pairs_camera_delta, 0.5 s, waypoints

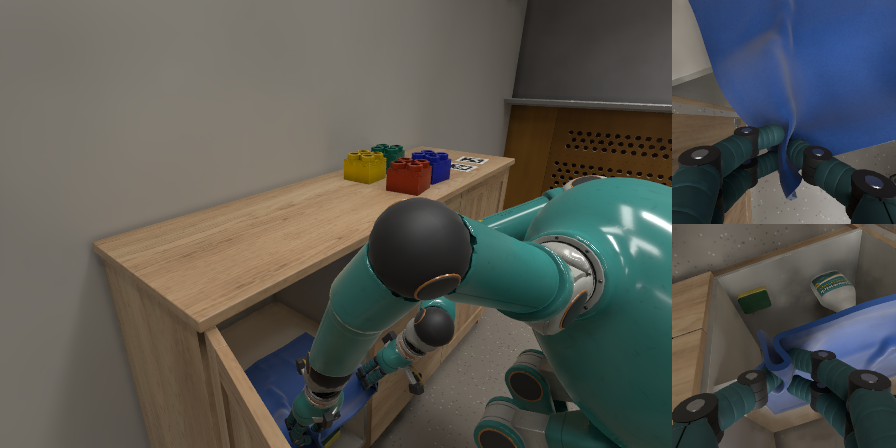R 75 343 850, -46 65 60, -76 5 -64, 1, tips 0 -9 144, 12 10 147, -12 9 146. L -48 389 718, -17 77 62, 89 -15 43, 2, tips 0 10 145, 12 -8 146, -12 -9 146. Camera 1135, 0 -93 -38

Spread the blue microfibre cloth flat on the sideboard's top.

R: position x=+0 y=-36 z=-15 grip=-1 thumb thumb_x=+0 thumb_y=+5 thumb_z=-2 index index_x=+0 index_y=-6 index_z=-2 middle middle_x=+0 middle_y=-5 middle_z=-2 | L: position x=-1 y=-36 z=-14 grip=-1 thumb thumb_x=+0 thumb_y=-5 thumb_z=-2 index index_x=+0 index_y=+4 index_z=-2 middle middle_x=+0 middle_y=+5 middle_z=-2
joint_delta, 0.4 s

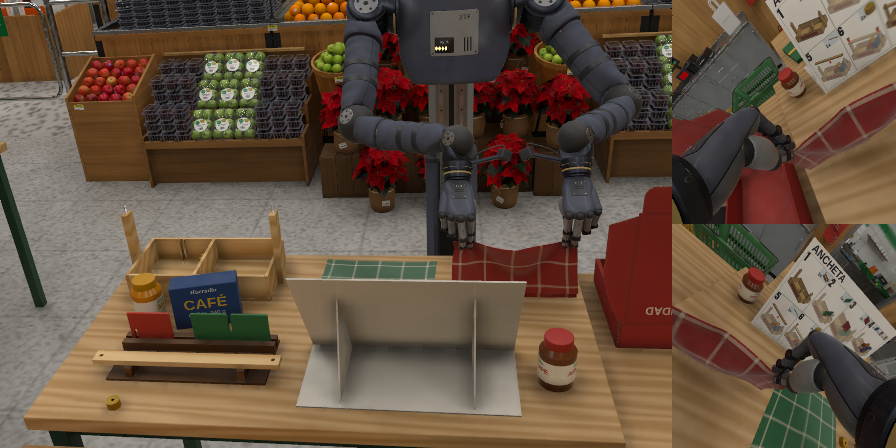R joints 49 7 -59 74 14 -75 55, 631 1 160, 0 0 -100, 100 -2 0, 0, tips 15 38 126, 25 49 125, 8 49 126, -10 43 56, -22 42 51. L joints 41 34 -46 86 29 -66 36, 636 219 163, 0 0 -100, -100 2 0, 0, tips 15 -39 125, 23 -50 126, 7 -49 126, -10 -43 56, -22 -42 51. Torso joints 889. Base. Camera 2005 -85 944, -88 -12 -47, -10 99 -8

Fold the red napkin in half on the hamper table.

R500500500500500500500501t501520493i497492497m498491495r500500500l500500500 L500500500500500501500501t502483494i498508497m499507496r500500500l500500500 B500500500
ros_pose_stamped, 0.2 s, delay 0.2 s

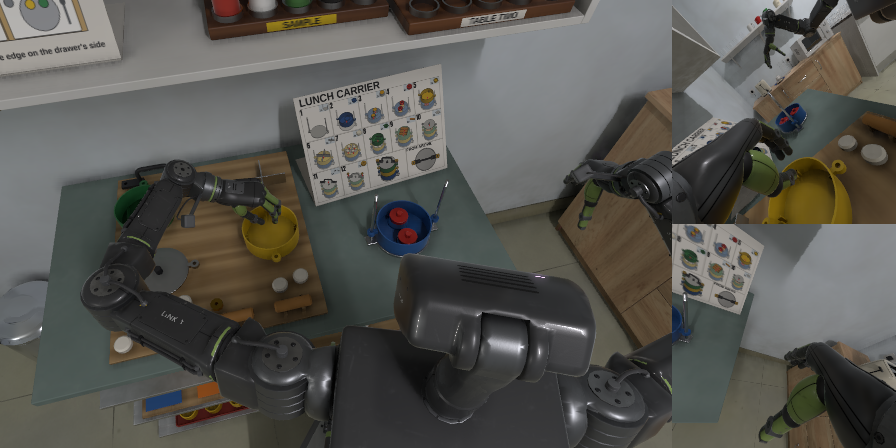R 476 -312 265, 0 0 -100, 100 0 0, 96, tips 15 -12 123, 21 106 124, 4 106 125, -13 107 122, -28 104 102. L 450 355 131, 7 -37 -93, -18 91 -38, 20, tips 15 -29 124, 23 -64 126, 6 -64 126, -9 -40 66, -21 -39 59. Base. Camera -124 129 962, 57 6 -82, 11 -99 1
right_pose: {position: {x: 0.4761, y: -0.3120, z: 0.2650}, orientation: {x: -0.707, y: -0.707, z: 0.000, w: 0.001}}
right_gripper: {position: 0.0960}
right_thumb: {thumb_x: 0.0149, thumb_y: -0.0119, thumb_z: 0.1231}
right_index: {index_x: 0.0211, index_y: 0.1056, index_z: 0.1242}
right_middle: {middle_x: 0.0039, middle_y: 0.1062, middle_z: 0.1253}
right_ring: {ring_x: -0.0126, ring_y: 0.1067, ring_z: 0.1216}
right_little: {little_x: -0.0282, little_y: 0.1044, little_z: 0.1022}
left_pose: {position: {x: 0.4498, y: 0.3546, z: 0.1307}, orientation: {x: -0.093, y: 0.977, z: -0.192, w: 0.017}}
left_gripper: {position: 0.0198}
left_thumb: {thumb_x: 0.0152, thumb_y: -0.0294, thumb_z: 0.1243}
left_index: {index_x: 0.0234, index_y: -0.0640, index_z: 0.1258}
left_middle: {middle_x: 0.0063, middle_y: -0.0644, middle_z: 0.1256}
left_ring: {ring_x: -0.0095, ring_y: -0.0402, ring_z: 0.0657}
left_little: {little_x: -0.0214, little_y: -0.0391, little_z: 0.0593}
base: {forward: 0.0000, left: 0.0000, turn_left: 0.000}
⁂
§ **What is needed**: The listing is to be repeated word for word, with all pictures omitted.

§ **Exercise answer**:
pairs_camera_delta, 0.5 s, waypoints

R 75 343 850, -46 65 60, -76 5 -64, 1, tips 0 -9 144, 12 10 147, -12 9 146. L -48 389 718, -17 77 62, 89 -15 43, 2, tips 0 10 145, 12 -8 146, -12 -9 146. Camera 1135, 0 -93 -38

Spread the blue microfibre cloth flat on the sideboard's top.

R: position x=+0 y=-36 z=-15 grip=-1 thumb thumb_x=+0 thumb_y=+5 thumb_z=-2 index index_x=+0 index_y=-6 index_z=-2 middle middle_x=+0 middle_y=-5 middle_z=-2 | L: position x=-1 y=-36 z=-14 grip=-1 thumb thumb_x=+0 thumb_y=-5 thumb_z=-2 index index_x=+0 index_y=+4 index_z=-2 middle middle_x=+0 middle_y=+5 middle_z=-2
joint_delta, 0.4 s

R joints 49 7 -59 74 14 -75 55, 631 1 160, 0 0 -100, 100 -2 0, 0, tips 15 38 126, 25 49 125, 8 49 126, -10 43 56, -22 42 51. L joints 41 34 -46 86 29 -66 36, 636 219 163, 0 0 -100, -100 2 0, 0, tips 15 -39 125, 23 -50 126, 7 -49 126, -10 -43 56, -22 -42 51. Torso joints 889. Base. Camera 2005 -85 944, -88 -12 -47, -10 99 -8

Fold the red napkin in half on the hamper table.

R500500500500500500500501t501520493i497492497m498491495r500500500l500500500 L500500500500500501500501t502483494i498508497m499507496r500500500l500500500 B500500500
ros_pose_stamped, 0.2 s, delay 0.2 s

R 476 -312 265, 0 0 -100, 100 0 0, 96, tips 15 -12 123, 21 106 124, 4 106 125, -13 107 122, -28 104 102. L 450 355 131, 7 -37 -93, -18 91 -38, 20, tips 15 -29 124, 23 -64 126, 6 -64 126, -9 -40 66, -21 -39 59. Base. Camera -124 129 962, 57 6 -82, 11 -99 1
right_pose: {position: {x: 0.4761, y: -0.3120, z: 0.2650}, orientation: {x: -0.707, y: -0.707, z: 0.000, w: 0.001}}
right_gripper: {position: 0.0960}
right_thumb: {thumb_x: 0.0149, thumb_y: -0.0119, thumb_z: 0.1231}
right_index: {index_x: 0.0211, index_y: 0.1056, index_z: 0.1242}
right_middle: {middle_x: 0.0039, middle_y: 0.1062, middle_z: 0.1253}
right_ring: {ring_x: -0.0126, ring_y: 0.1067, ring_z: 0.1216}
right_little: {little_x: -0.0282, little_y: 0.1044, little_z: 0.1022}
left_pose: {position: {x: 0.4498, y: 0.3546, z: 0.1307}, orientation: {x: -0.093, y: 0.977, z: -0.192, w: 0.017}}
left_gripper: {position: 0.0198}
left_thumb: {thumb_x: 0.0152, thumb_y: -0.0294, thumb_z: 0.1243}
left_index: {index_x: 0.0234, index_y: -0.0640, index_z: 0.1258}
left_middle: {middle_x: 0.0063, middle_y: -0.0644, middle_z: 0.1256}
left_ring: {ring_x: -0.0095, ring_y: -0.0402, ring_z: 0.0657}
left_little: {little_x: -0.0214, little_y: -0.0391, little_z: 0.0593}
base: {forward: 0.0000, left: 0.0000, turn_left: 0.000}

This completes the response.